Pude volver no solo a
Gualeguaychú sino a ciudades cercanas, villas de pobladores con poesía, como
Villa Paranacito, Gilbert, Urdinarrain, Aldea San Antonio, Basavilbaso y
Larroque, Y a ciudades cercanas como Concepción del Uruguay y Gualeguay. Una
paleta de colores y vivencias que fueron enriqueciendo mis días.
En Gualeguaychú me
siento en casa. El río lleva una canoa sin remos hacia donde quiere, sabiendo
silenciosamente a dónde va. Así voy entregándome en la autenticidad de cada
encuentro.
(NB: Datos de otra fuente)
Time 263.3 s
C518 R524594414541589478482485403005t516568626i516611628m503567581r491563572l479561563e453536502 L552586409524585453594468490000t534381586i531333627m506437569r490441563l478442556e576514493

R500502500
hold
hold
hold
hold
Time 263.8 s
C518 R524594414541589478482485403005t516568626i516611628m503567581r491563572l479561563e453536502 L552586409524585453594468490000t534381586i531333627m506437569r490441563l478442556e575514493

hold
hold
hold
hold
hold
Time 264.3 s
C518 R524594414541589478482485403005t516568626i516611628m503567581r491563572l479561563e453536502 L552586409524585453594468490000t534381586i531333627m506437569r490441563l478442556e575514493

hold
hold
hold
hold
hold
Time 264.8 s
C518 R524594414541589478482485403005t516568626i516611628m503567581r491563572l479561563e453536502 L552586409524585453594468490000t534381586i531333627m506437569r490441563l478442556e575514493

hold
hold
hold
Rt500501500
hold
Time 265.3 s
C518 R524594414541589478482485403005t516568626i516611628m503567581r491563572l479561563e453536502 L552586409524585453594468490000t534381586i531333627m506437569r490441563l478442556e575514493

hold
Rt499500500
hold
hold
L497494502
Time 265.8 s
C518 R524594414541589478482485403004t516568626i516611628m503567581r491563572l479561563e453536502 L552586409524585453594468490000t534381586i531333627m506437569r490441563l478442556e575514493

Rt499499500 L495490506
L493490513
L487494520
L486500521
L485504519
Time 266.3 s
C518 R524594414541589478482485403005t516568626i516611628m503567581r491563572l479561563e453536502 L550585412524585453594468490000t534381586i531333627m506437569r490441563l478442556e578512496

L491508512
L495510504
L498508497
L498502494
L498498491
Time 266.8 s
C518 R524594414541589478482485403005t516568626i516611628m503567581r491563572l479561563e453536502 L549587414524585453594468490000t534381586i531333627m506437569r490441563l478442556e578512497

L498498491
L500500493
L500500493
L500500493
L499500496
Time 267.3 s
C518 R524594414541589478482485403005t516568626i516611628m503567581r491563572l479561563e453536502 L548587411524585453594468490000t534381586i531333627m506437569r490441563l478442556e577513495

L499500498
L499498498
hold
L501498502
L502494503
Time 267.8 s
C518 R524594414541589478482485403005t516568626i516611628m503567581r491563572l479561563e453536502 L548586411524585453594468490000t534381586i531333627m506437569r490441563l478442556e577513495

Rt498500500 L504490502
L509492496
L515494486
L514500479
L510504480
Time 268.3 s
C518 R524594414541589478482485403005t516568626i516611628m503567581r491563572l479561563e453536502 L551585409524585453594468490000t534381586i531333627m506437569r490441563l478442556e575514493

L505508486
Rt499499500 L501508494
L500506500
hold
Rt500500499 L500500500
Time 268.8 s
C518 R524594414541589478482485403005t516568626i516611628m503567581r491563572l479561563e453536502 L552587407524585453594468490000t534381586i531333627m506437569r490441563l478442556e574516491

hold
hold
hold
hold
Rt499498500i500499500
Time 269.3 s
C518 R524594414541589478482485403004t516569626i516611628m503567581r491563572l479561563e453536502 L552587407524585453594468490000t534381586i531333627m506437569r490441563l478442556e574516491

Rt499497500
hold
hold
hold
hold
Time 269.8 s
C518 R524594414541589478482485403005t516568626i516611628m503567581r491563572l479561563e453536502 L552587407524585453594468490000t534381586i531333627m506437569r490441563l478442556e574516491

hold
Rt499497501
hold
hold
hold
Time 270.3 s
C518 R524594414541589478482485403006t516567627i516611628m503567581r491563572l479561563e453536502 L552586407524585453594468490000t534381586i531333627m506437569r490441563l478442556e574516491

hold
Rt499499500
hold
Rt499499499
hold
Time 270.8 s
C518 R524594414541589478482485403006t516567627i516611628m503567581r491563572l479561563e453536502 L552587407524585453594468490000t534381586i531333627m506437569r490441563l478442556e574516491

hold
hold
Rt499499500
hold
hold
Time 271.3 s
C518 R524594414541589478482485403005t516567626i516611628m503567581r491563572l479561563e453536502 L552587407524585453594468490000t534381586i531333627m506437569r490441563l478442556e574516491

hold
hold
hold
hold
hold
Como una primera vez.
Voluntaria de alma
Mucho se fue haciendo
en Gualeguaychú desde el voluntariado, en diversos ámbitos en los que se invita
a otros a conversar a partir de las distintas necesidades, siempre en pos de
humanizar los vínculos y con el amor como promotor para que lo social funcione
desde la legitimación del otro. Mi abordaje tiene que ver con lo humano: busco
salir del paradigma anclado en el diagnóstico y enfatizar el trabajo en red.
Ser generadora de redes
me hizo volver, y hoy el camino retomado se extiende a un horizonte incierto
como la amplitud de un atardecer de campo abierto.
Mis pacientes me
enseñan, el movimiento es circular, en ida y vuelta.
Amo Gualeguaychú porque
para mí es música en toda su simpleza. Apenas llego empiezo a charlar con
alguien y siempre hay una anécdota. Hace poco, le a un remisero: “Qué linda
llovizna para un mate con tortas fritas”. En uno de los viajes de la estación
de ómnibus a mi casa, él me contó que había conocido a mi papá y que yo tenía
una manera de hablar muy similar a la de él. Grande fue mi sorpresa cuando,
después de un rato, me tocó el timbre: “Mónica, acá le traje las tortas
fritas”.
Este es mi lugar.
Hoy sé que volví al
pago a recuperar la savia para vivir. Un tiempo no apurado que va queriendo que
lo sembrado retome, renazca y se reactive en esa esencia que de simple tiene
todo, de sentires un montón y que no se contradice con las palabras.
Por Mónica María Romani
Licenciada en Psicología, co-fundadora en Diálogos Creativos.